福忠兴奋地从营帐外跑进来,对着斜倚在美人榻上看书的女子哈腰行礼,语调欢快地道:“陛下给您捉了一只小兔子,雪白雪白的,皮毛顺滑发亮,可好看了!”
说话间两个禁卫就掀开帐帘走了进来,明恬抬目一望,便瞧见一只兔子被禁卫捉在手上,拎着后脖子,可怜巴巴的模样。
明恬来了几分兴致,吩咐道:“你们还不松开它,看把它吓成这样。”
禁卫们应诺,随即弯腰把兔子放在地上,那兔子四蹄刚一着地,就快速地朝营帐一角溜了过去,转瞬间就藏在了柜子后面,让人瞧不见。
明恬倒也不恼,她摆摆手吩咐禁卫们退下,然后便叫福忠和另外几个宫人一起,柔声哄着小兔子出来。
小兔子警惕得很,缩在柜子后面,两只耳朵一动一动的,直到明恬让宫人拿来胡萝卜诱惑它,它才终于从柜子后冒了个头。

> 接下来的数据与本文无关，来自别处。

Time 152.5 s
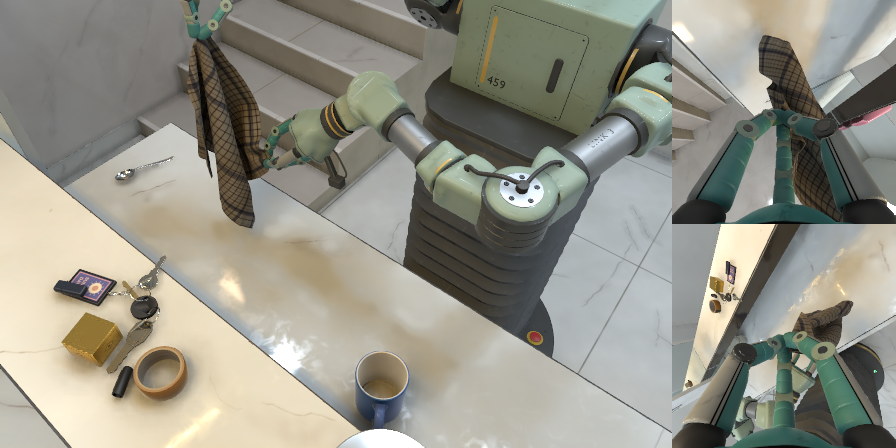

燕云朝进来的时候,就看见明恬把小兔子抱在怀里,轻轻地抚摸着它的脑袋。
“这小畜生,”燕云朝眸色微暗,走上前去,“才第一天就学会求宠了。”
明恬没有理会,只轻飘飘地斜了他一眼。燕云朝撩袍在她身侧落座,眼睛盯着她放在那畜生雪白毛发上的手指,一时只想把这讨人厌的兔子挪开,换个东西上去。
真是后悔把它捉来了。
小兔子在明恬腿上吃饱喝足,舒服地趴在明恬腿上睡觉,燕云朝越看脸色越是诡异,终于忍不住伸手揪住兔子的后脖子,把它从明恬腿上拎了下来。
小兔子浑身一抖,又一溜烟儿地跑远了。
明恬顿时恼怒起来,转头瞪视罪魁祸首:“陛下这是做什么?”
燕云朝面不改色:“它在你身上待太久了。”
他都没这样躺在她腿上呢,一个畜生,凭什么。
明恬一阵无言,只觉得他有毛病,站起身就往一边走,却在下一刻就被燕云朝拽住了胳膊抱在怀里。

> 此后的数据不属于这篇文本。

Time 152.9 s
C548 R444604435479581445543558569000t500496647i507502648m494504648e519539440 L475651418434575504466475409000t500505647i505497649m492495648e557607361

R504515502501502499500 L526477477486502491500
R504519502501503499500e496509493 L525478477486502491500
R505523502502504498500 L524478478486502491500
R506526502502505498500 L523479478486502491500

明恬挣扎间,冷不丁碰到了什么地方,突然听到燕云朝嘶了一声,她转头看去,这才发现燕云朝的小臂受伤了。
明恬怔了怔:“陛下怎么受伤了?”
燕云朝道:“下午行猎时,不小心被蛇咬伤了,已经找太医看过,无毒。”
明恬狐疑地看了他一眼。
狩猎都是骑在马上,怎么还能被蛇咬伤?
一侧的内官道:“贵妃娘娘有所不知,陛下为了给您捉这只兔子,没用利器,徒手上去擒的,这才被草丛里的蛇扑过来,损伤了龙体。”
明恬看着燕云朝道:“陛下不至于此。”
燕云朝轻飘飘地睨了内官一眼,直把那多嘴的内官看得低下了头,这才握住明恬的手,温声道:“无事,小伤而已。”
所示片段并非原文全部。